Sexologist Ruth Westheimer is no more

(Washington) American sexologist Ruth Westheimer, who became a cultural phenomenon in the 1980s for her no-holds-barred advice on how to spice up a couple’s life, has died at the age of 96, several American media outlets announced on Saturday.


Known simply as “Dr Ruth,” she died Friday at her home in Manhattan, according to her spokesman Pierre Lehu, quoted in particular by the New York Times.

Ruth Westheimer rose to fame in the 1950s with a pioneering radio show in New York.

She then offers frank discussion on female orgasm, masturbation, homosexuality, consent, and many other intimate subjects to an audience eager for answers on topics considered taboo.

The sexologist took advantage of her rapid rise to host a television show, write around forty books, and appear in numerous films and series.

A petite woman, her appearance was full of maternal good nature, helping her gain the trust of millions of couples of all ages.

Born in Bavaria in 1928 to a Jewish family, Ruth Westheimer’s life was full of many chapters.
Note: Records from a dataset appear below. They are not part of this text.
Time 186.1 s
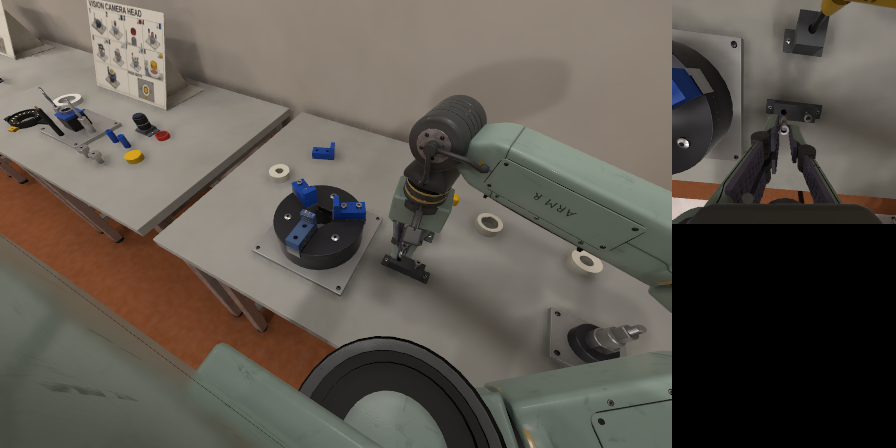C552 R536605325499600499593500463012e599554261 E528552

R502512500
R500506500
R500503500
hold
She left Nazi Germany in 1938, but her parents died in the Holocaust. After the war, she became a sniper in a Jewish paramilitary branch before the creation of Israel, and in 1950 emigrated to Paris and studied at the Sorbonne.

She left for New York in 1956, where she raised her daughter and worked as a housekeeper, before obtaining her doctorate from the prestigious Columbia University and becoming a full-time sexologist.
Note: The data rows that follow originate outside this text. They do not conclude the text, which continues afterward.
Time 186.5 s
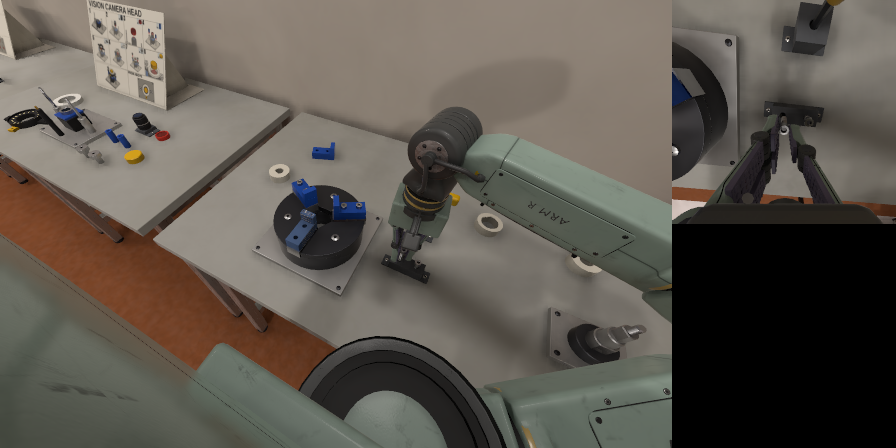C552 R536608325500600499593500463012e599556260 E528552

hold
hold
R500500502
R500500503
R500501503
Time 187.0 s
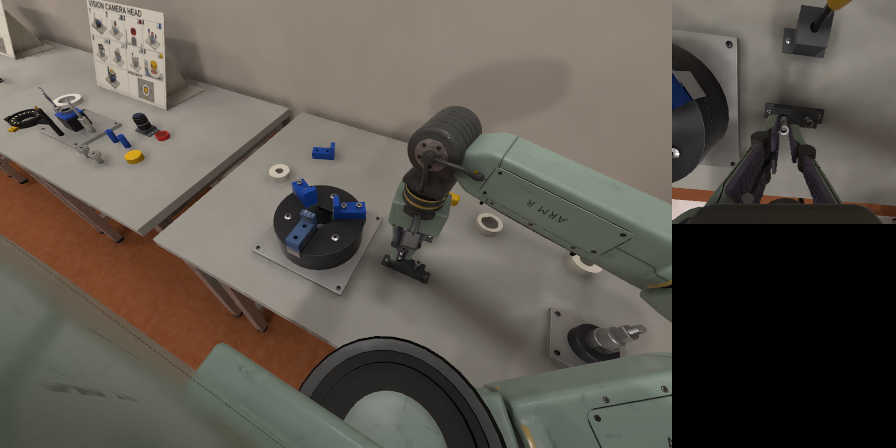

Ruth Westheimer’s advice was often concise and direct: have sex before dinner, share your fantasies if you want, and be flexible with your partner’s differing sexual appetites.
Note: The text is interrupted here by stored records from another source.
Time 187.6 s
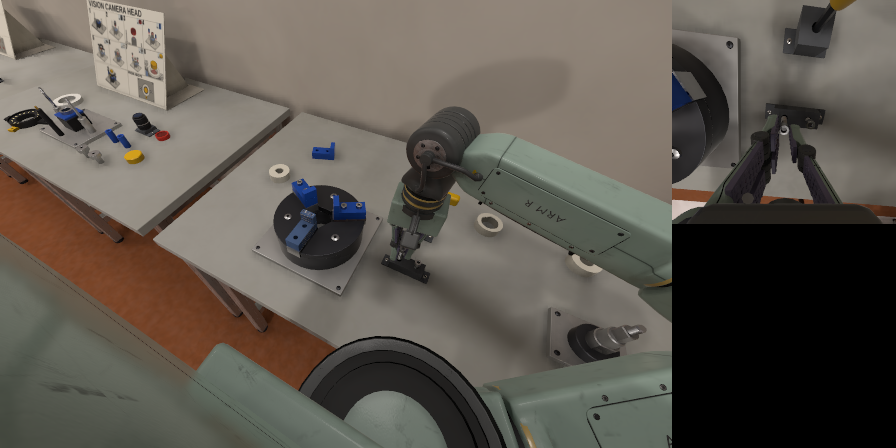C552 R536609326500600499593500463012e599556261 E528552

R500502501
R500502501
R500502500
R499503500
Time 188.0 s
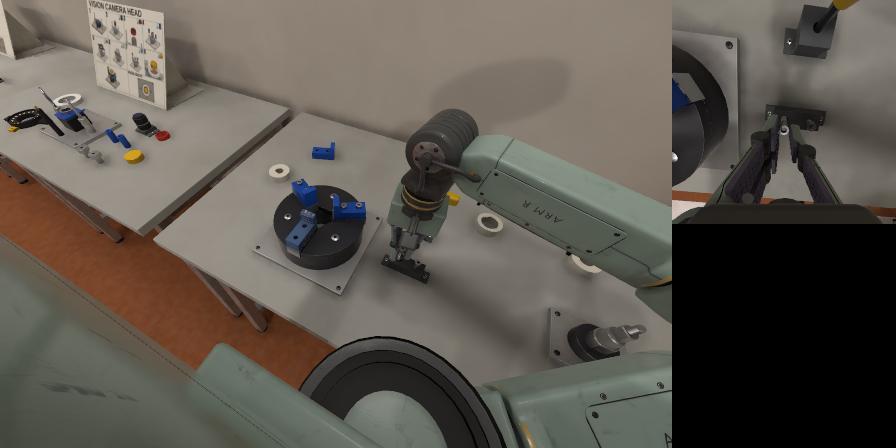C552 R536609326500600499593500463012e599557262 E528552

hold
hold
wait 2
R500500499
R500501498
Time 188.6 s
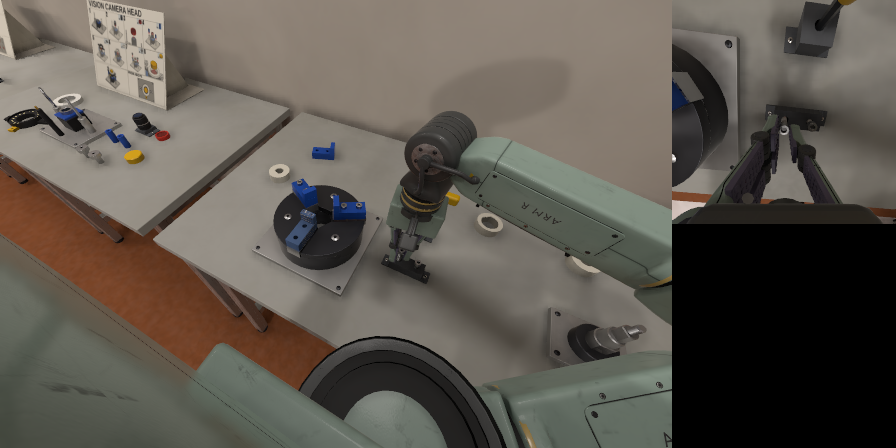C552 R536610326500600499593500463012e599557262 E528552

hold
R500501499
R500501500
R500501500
In particular, she rejected the idea of ​​sexuality as “normal,” arguing that anything that happened between two consenting adults in private was perfectly acceptable. An idea that was far from being shared when the HIV epidemic emerged in the 1980s.

In the wake of the #metoo movement, some have rejected some of the sexologist’s positions on consent. She said in particular to Guardian in 2019: “No one has to be naked in bed, if that person is not determined to have sex.”

Even in her nineties, Ruth Westheimer has remained very active, explaining to the magazine: People in 2023 how to stay full of vigor: “Talk about sex from morning to night! It keeps you young!”